The test was a mixed bag for Czysz, reporting that the 2011 MotoCzysz E1pc handled extremely well and had gobs of power out of the corners, though the team clearly has some teething issues with the electrics and the new front-end suspension system that MotoCzysz has designed for the 2011 machine. The test comprised of only the 2011 MotoCzysz E1pc going around the track, and lasted for maybe a dozen laps. Last we heard, the team was hard at work in the pits getting ready for tomorrow’s first TT Zero practice.

Source: MotoCzysz (Twitter)


  1. Mike says:


  2. Keith says:

    SWEET! now…let’s hope everyone plays nice come race day.

  3. I think this will be the year that the ton lap goes down for e-bikes. And don’t get me wrong, I think what Czysz is doing is interesting. But what is it with these e-bike racers, who bring bikes that have never, ever turned a wheel to the most important race of the year? What do these guys have against shakedown testing?

    Do you think the top ICE teams at the TT are running bikes there for the first time?
    If his b1ke doesn’t run, Czysz has no one to blame but himself.

  4. Jonathan says:

    Sorry for the trollin’ but if I ever have to read about another electric I will have to eat my own eyelids. Electric transport, the saviour of the planet? How? Is not most electricity generated by burning fossil fuels or by nuclear power? And (yes, I started a sentence with that word, but I’m vexed beyond proper grammar) if a battery pack costs many thousands of dollars you can be sure that it’s caused a bunch of pollution somewhere. And (sorry again) since when has any form of racing been environmentally friendly, or even relevant to the wider world (i.e. non petrol-heads)?

    Can we get back on the hydrocarbon trail now, please?

  5. Mark says:

    @Jonathan, I could care less about an electric bike’s carbon footprint or how the electricity is originally generated and by what.

    The reason I’m interested in electric drive, and why so many others are is because it’s better, period!

    The only barrier preventing them from outperforming a gas bike right now is limited battery energy density. Once that problem is solved, look out!

  6. Westward says:

    @ Johnathan

    All technology has to go thru its own evolution. The first ICE was nothing compared to todays iteration. Electrics are coming into their own and I for one cannot wait. I’m a motorcyclist, be it Electrics, ICE, or powered by genetic hamsters tweaked out on go juice, if its a motorcycle that’s electrifyingly awesome, then cool, I want to ride it…

  7. ML says:

    Purdy… glad to see the entire bike. Gotta admit it looks great now that you see everything. I hope the win the TT!

  8. sic says:

    sexy, unlike most e-bikes. hope they perform as good as they look.

  9. Jim says:

    Sounds like the motocysz bike has major problems. As another poster said, why are they doing everything last minute?

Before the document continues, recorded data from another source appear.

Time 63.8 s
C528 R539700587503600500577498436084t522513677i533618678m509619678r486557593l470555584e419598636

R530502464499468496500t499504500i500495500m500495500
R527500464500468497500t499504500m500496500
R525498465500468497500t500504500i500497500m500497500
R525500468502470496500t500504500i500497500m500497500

    Electrics emit less CO2 per mile than a gas bike. What’s harder to control pollution on: a power plant or thousands of gas engines?

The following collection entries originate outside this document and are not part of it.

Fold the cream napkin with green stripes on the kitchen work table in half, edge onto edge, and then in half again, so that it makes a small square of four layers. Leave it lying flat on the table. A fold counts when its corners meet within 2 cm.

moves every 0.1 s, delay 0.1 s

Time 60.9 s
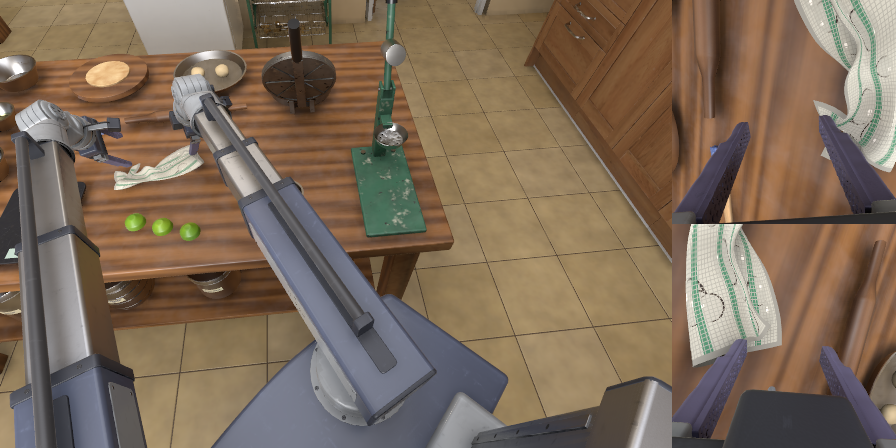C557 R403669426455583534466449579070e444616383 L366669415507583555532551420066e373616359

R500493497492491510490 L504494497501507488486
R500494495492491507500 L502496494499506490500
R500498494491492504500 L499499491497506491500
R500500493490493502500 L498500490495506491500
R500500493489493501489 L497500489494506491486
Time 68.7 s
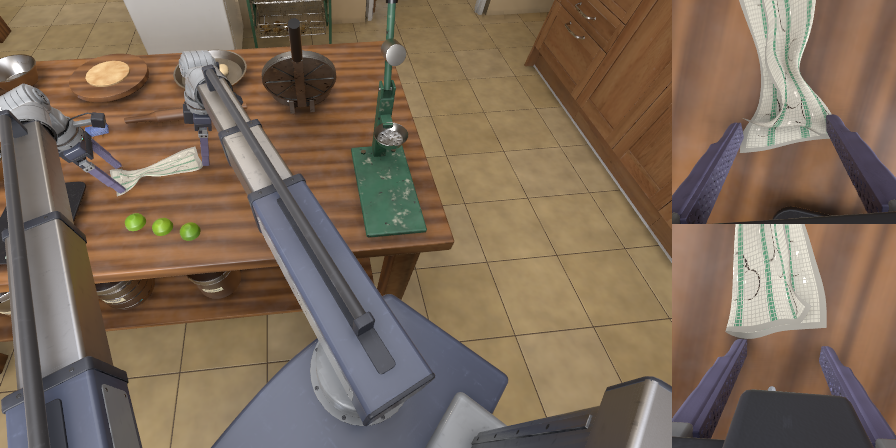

    Electrics emit less noise pollution. Of course, people at races like the noise. But in everyday life, people don’t like hearing loud motorcycles.

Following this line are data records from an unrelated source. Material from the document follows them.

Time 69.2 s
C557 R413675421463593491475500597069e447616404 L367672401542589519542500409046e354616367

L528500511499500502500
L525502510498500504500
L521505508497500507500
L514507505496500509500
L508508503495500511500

    Electrics can be powered from other sources of energy: solar PV, solar thermal, wind, hydro… the list goes on and on. Gas bikes have one resource that’s finite and controlled by brutal dictators.

  10. FastBikeGear says:

    @Jonathan yes electric bikes are only part of the solution. You also need green renewable electricity generation and a grid that can support it. many countries have already made a good start on this. America is headed for economic difficulties because they have been slow off the mark in green electricity generation. You are going to pay a premium in more way than one to keep burning fossil fuels. New Zealand for example already generates 70% of their electricity from renewable power. Yes they have other green issues to solve and they will need to increase renewable energy generation even further, but it’s a good start.